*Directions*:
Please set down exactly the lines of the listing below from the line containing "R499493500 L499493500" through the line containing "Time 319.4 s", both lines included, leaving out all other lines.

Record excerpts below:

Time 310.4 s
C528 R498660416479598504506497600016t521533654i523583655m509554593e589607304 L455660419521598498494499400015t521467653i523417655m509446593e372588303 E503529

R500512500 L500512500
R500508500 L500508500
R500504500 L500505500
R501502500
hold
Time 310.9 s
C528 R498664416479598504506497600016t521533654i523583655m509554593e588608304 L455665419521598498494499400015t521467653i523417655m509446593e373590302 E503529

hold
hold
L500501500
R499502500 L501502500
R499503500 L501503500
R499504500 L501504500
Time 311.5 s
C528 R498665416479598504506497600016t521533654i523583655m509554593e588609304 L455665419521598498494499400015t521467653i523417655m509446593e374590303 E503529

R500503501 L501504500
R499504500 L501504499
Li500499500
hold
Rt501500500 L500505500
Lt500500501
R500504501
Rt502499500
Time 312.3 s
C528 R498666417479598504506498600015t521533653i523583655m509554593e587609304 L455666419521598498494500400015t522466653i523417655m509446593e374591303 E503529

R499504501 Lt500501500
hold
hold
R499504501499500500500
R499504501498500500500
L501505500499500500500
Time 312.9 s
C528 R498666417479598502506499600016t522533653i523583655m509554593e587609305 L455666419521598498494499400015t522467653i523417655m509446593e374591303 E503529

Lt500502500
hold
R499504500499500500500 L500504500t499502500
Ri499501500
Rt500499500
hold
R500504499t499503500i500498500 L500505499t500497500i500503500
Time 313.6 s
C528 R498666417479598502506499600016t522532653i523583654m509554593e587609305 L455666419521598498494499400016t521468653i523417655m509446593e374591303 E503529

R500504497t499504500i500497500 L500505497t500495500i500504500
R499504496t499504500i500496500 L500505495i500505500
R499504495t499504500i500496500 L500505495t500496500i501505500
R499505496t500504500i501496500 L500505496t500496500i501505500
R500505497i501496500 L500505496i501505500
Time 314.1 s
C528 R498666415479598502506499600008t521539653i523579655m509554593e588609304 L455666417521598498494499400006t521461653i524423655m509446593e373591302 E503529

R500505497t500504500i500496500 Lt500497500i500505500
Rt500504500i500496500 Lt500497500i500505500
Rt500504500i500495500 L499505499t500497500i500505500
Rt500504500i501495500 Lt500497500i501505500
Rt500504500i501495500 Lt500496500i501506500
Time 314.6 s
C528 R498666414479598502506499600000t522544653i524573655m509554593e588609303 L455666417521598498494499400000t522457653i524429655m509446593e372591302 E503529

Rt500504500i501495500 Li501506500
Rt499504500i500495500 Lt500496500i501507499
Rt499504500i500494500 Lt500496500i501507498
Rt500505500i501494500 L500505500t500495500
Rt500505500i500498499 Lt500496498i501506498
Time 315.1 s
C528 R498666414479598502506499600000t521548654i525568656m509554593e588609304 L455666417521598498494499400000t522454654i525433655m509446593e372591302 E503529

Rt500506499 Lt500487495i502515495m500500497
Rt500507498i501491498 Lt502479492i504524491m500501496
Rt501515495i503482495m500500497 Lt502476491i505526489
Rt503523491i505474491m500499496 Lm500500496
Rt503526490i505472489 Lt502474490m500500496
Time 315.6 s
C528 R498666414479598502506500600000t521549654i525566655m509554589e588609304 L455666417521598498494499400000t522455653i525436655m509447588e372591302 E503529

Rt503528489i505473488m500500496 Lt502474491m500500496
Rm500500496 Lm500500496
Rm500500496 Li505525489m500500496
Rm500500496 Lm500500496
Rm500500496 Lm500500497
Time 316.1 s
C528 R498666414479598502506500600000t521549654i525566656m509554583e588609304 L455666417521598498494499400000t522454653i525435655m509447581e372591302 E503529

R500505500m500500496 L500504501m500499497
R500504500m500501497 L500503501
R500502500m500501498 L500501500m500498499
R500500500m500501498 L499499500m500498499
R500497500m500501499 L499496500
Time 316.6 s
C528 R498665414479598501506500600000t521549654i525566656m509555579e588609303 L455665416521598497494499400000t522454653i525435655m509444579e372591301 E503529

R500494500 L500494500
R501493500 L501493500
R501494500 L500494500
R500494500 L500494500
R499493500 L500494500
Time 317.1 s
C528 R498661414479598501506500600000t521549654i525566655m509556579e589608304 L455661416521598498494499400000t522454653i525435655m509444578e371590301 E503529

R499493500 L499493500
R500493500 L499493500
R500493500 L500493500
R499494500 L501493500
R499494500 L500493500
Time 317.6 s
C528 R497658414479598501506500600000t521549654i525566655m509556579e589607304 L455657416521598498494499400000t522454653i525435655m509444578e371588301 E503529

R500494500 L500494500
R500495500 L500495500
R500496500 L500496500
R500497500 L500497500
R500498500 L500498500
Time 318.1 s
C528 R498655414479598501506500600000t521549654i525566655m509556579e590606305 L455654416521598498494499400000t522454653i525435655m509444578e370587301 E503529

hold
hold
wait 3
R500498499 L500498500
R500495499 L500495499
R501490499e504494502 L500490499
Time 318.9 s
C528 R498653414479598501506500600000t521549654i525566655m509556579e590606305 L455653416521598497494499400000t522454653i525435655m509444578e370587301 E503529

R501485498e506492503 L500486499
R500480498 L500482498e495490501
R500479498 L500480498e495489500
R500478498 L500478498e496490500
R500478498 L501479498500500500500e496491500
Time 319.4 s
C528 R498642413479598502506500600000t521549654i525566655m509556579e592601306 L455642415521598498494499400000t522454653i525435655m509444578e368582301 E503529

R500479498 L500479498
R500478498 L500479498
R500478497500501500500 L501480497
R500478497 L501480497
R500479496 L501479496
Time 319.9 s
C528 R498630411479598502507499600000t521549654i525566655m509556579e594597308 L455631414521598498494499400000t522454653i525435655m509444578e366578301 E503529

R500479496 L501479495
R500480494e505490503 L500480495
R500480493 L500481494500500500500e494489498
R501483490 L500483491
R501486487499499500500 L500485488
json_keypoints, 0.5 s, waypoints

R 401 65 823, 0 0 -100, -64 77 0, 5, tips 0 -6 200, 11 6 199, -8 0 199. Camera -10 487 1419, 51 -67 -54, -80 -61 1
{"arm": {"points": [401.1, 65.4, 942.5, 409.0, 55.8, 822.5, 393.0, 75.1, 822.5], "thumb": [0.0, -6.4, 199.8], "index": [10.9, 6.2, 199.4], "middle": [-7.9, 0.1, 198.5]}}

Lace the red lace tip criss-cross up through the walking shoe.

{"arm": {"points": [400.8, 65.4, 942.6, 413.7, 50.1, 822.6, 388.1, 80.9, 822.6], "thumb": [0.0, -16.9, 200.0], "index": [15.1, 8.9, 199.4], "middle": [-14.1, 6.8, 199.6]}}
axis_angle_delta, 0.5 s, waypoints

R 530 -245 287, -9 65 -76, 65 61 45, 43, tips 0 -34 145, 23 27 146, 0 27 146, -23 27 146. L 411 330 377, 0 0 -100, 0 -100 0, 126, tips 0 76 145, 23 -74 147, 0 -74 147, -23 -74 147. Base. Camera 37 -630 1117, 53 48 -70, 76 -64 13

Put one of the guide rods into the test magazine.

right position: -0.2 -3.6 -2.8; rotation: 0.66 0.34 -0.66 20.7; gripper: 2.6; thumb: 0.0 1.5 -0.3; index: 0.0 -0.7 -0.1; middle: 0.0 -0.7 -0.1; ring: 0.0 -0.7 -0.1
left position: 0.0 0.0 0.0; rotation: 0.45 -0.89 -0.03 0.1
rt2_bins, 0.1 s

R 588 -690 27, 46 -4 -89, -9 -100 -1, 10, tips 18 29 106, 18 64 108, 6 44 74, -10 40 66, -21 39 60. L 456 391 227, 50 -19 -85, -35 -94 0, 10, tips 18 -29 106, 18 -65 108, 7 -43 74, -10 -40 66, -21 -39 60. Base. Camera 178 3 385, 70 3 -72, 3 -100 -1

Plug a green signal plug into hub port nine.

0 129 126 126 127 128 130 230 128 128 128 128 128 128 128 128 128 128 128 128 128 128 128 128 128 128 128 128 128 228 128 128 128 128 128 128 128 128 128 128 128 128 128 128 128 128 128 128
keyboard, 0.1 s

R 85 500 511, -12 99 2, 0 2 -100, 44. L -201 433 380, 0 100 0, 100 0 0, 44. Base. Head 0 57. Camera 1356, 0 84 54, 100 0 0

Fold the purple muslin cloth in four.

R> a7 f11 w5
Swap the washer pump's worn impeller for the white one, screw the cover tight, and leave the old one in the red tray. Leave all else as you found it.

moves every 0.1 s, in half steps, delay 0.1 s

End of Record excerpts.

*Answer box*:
R499493500 L499493500
R500493500 L499493500
R500493500 L500493500
R499494500 L501493500
R499494500 L500493500
Time 317.6 s
C528 R497658414479598501506500600000t521549654i525566655m509556579e589607304 L455657416521598498494499400000t522454653i525435655m509444578e371588301 E503529

R500494500 L500494500
R500495500 L500495500
R500496500 L500496500
R500497500 L500497500
R500498500 L500498500
Time 318.1 s
C528 R498655414479598501506500600000t521549654i525566655m509556579e590606305 L455654416521598498494499400000t522454653i525435655m509444578e370587301 E503529

hold
hold
wait 3
R500498499 L500498500
R500495499 L500495499
R501490499e504494502 L500490499
Time 318.9 s
C528 R498653414479598501506500600000t521549654i525566655m509556579e590606305 L455653416521598497494499400000t522454653i525435655m509444578e370587301 E503529

R501485498e506492503 L500486499
R500480498 L500482498e495490501
R500479498 L500480498e495489500
R500478498 L500478498e496490500
R500478498 L501479498500500500500e496491500
Time 319.4 s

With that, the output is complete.